Reward u and discount b are realized between [control] and [arrival’].

State-variable naming (long / short / informal):

pre-decision: pre_decision_state / pre_state / iset

The Bellman-timing distinction between the post-decision state (a single timing point) and the post-transition bag is conflated in post_function for now, and will be split in a future PR.

A _rule is a user-supplied callable on pre-decision variables; a _function is a callable on arrival states.
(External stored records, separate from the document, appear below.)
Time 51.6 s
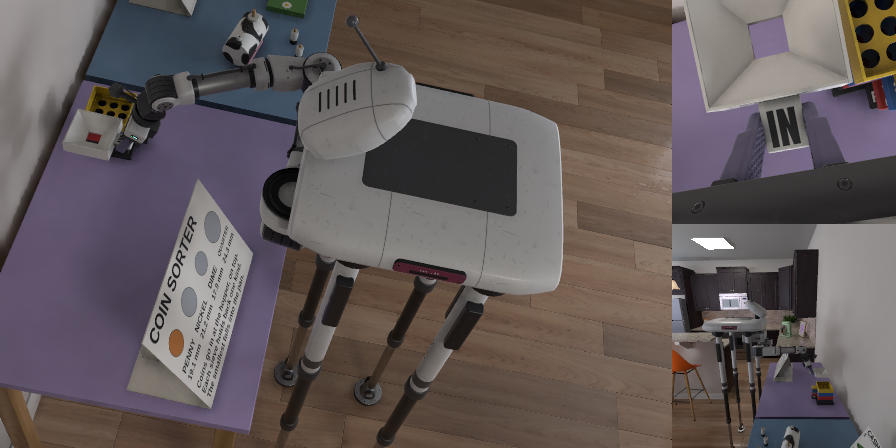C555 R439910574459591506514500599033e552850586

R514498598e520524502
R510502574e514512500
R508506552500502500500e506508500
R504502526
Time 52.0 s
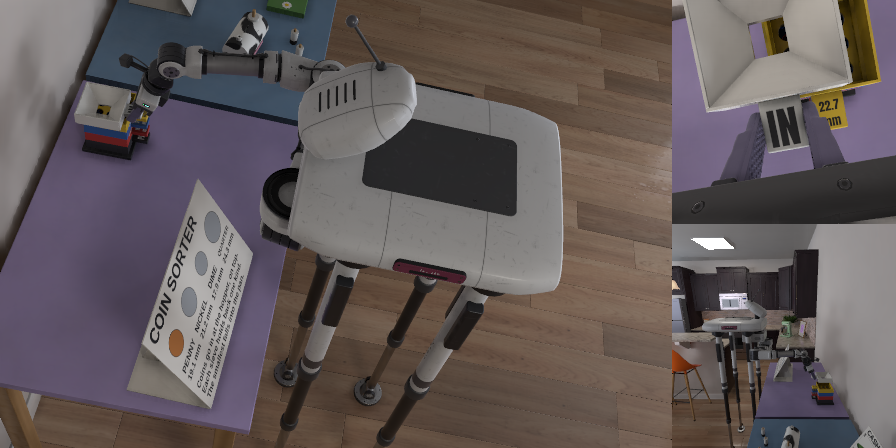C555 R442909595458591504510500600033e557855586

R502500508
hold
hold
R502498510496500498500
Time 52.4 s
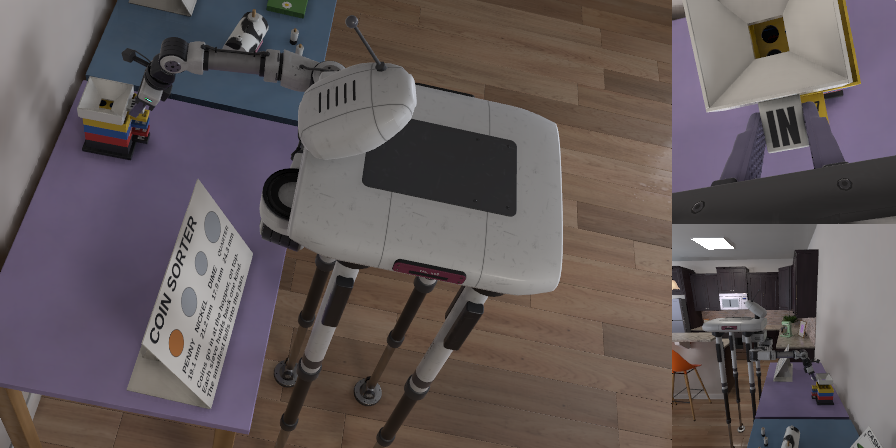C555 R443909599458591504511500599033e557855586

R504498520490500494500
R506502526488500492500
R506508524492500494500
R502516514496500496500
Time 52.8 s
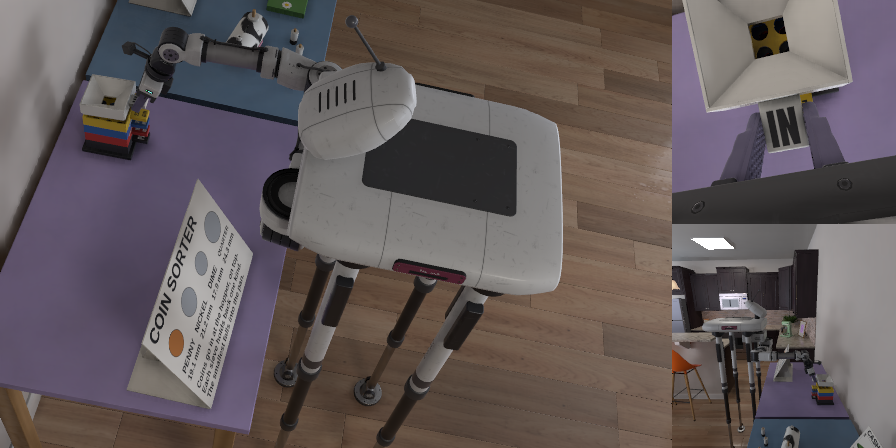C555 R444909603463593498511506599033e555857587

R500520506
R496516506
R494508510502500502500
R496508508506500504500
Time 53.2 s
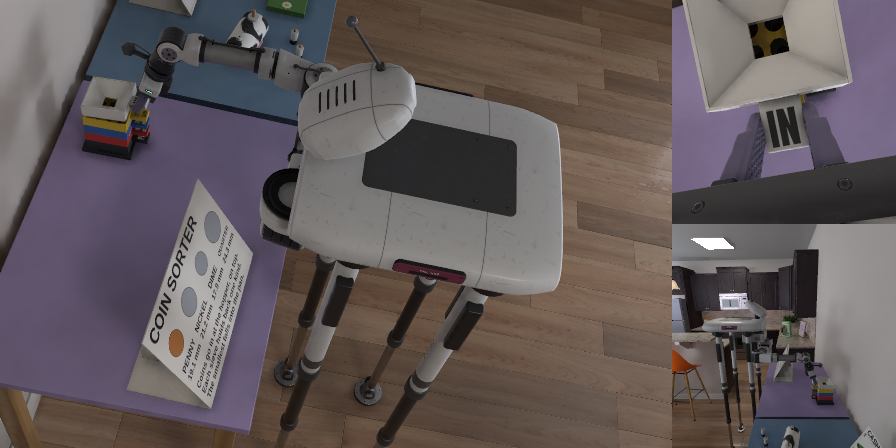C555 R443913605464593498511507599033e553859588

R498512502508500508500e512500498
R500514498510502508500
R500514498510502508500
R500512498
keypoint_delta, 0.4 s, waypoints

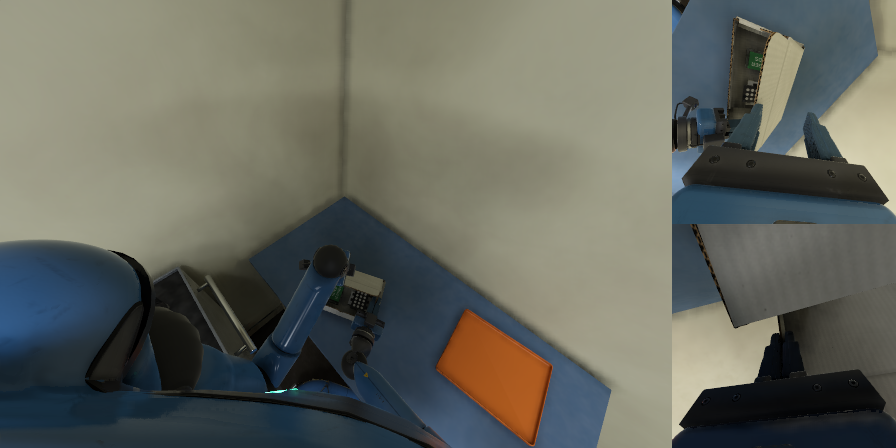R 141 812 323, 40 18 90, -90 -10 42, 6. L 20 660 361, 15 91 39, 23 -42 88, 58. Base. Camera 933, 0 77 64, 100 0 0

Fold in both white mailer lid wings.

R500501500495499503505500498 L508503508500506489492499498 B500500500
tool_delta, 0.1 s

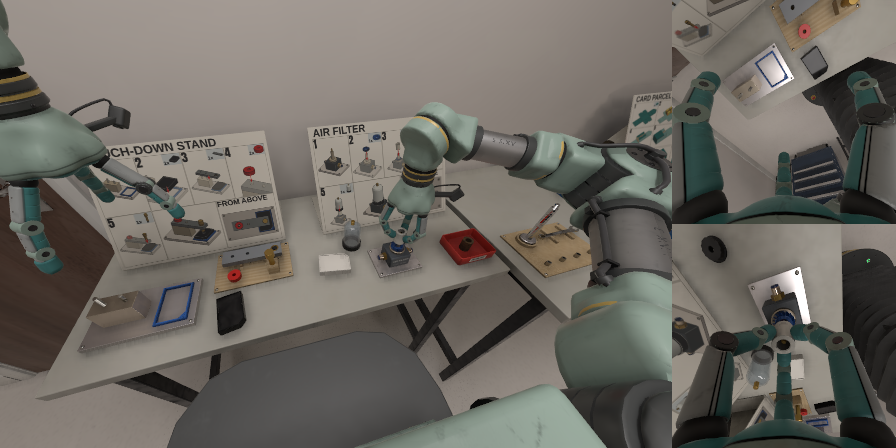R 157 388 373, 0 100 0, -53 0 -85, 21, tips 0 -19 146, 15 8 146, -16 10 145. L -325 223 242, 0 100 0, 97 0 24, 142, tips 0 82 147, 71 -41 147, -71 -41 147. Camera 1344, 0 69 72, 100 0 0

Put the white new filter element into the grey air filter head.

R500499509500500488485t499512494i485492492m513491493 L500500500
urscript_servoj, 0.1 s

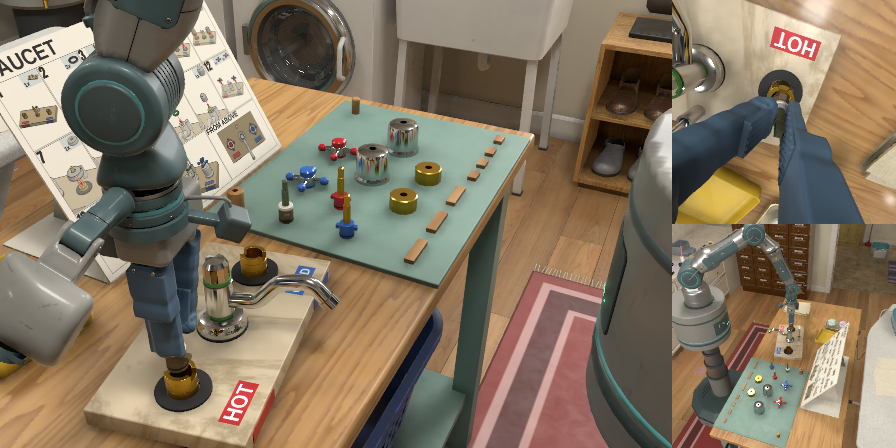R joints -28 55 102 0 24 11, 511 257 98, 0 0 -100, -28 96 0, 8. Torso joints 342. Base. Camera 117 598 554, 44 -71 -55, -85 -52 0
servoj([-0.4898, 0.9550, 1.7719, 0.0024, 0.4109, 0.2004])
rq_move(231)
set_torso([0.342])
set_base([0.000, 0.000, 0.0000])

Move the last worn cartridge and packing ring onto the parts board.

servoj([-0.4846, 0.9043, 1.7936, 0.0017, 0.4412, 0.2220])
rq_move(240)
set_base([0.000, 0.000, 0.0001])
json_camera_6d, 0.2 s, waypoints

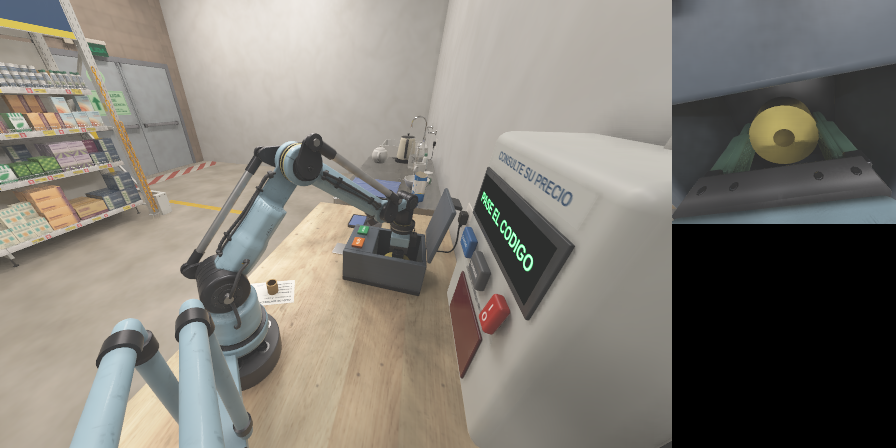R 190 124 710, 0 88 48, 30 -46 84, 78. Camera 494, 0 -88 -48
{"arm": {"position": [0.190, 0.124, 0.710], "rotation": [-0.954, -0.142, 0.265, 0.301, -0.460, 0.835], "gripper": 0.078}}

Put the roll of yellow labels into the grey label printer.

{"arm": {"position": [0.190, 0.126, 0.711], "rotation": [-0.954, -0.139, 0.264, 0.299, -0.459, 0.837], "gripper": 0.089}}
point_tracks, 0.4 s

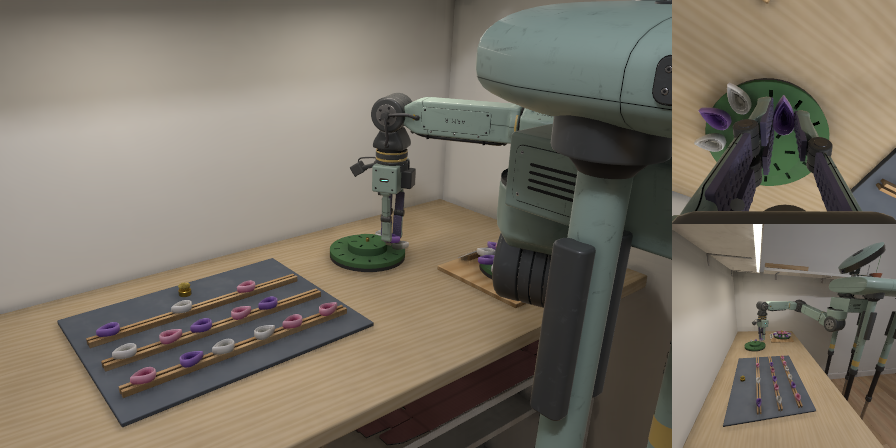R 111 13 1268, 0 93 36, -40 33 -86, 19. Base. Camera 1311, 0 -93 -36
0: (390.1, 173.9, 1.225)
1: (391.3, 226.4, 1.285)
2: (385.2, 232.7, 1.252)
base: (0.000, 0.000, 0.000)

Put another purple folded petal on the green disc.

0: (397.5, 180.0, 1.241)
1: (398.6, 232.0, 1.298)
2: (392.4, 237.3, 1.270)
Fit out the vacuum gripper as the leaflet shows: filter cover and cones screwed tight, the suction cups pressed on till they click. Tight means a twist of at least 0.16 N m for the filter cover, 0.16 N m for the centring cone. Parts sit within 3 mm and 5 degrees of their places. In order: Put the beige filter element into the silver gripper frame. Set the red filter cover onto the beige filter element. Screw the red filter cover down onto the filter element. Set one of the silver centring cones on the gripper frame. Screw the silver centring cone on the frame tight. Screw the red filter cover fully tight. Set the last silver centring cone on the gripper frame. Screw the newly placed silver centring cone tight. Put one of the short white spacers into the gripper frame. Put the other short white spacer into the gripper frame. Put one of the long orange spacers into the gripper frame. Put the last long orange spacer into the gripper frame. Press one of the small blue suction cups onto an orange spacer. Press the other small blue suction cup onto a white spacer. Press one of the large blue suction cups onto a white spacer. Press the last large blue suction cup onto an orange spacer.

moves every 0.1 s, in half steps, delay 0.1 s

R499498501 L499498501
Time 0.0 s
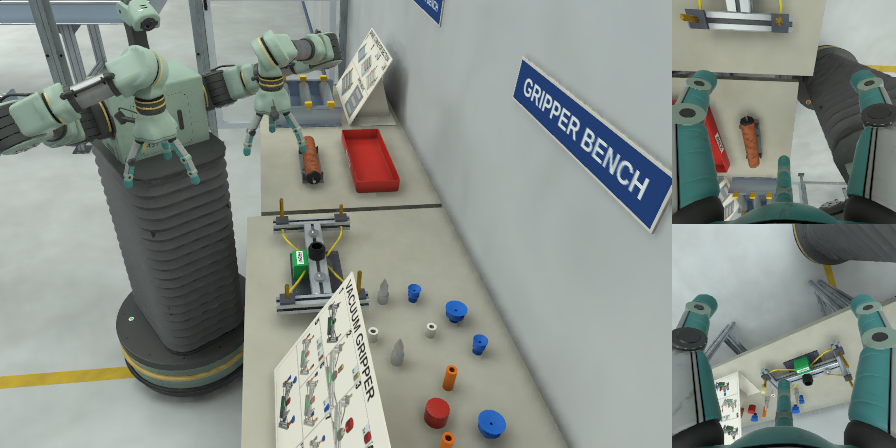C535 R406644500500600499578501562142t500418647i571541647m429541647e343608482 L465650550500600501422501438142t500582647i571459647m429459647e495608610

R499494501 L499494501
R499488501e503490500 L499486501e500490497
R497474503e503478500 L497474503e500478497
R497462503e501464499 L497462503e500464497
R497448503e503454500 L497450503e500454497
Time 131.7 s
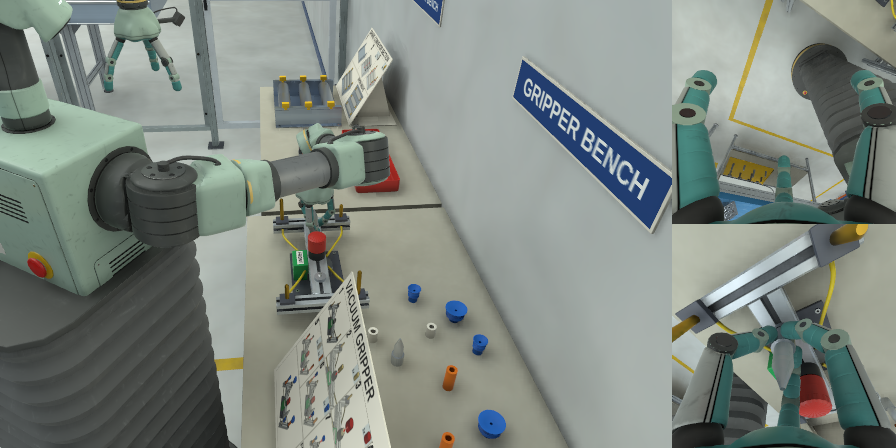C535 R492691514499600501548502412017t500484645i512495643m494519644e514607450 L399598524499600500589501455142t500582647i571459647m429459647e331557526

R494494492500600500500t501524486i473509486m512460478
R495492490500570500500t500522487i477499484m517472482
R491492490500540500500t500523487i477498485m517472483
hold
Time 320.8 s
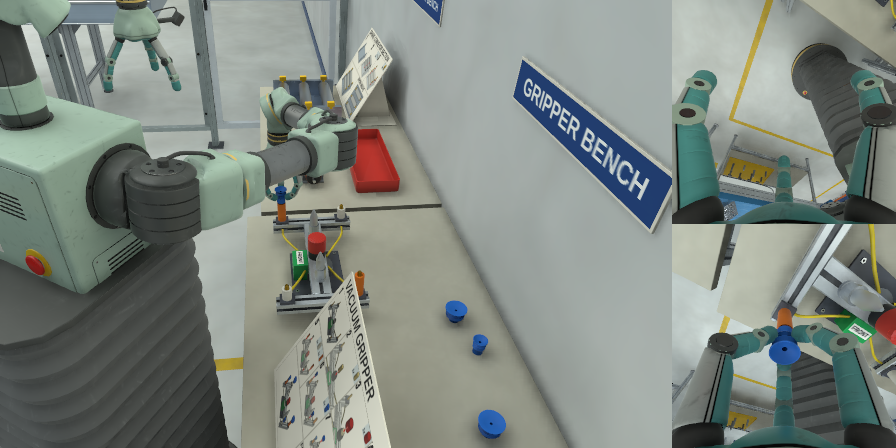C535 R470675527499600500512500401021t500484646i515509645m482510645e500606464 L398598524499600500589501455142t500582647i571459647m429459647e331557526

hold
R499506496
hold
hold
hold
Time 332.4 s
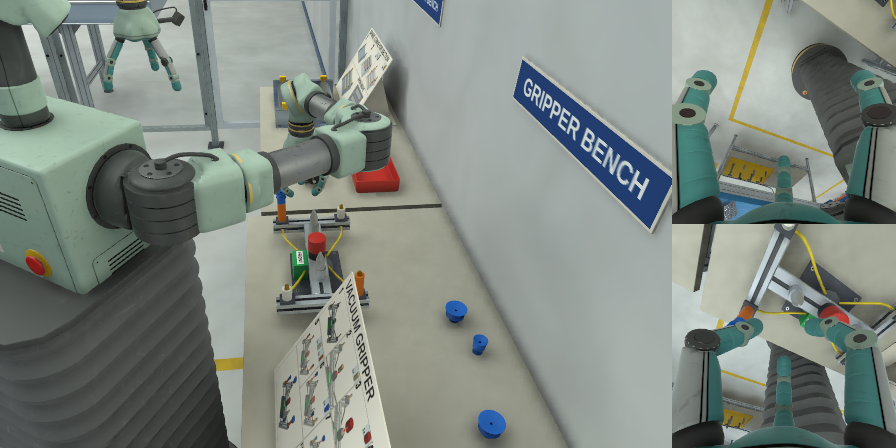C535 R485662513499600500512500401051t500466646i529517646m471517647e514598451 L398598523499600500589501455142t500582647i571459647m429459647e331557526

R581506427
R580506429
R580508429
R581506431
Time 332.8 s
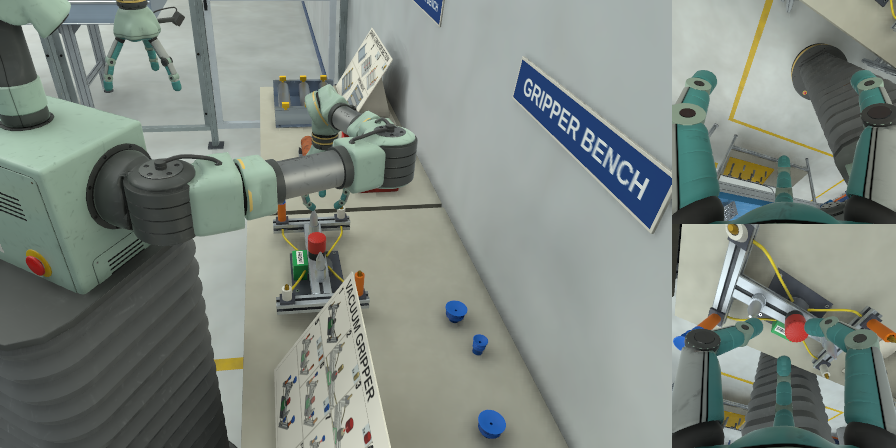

Module-level df and vf are the decision and value callables; each accepts a single Callable or a dict[str, Callable] (df keyed by control symbol; vf by agent name).

class skagent.bellman.BellmanPeriod(block, discount_variable, calibration, decision_rules=None)¶

A class representing a period of a Bellman or Dynamic Stochastic Optimization Problem.

This class wraps a Block model with calibration parameters and decision rules, providing methods for computing transitions, decisions, rewards, and their gradients.

Parameters:

block (Block) – The underlying block model containing dynamics, shocks, and reward definitions.
discount_variable (str) – A variable name which represents the discount factor for future value streams.
calibration (dict[str, Any]) – Dictionary of calibration parameters for the model.
decision_rules (dict[str, Callable] | None) – Dictionary mapping control variable names to decision rule functions.

block¶

The underlying block model.

Type:: Block

discount_variable¶

The name of the discount factor variable.

Type:: str

calibration¶

The calibration parameters.

Type:: dict[str, Any]

decision_rules¶

The decision rules for control variables.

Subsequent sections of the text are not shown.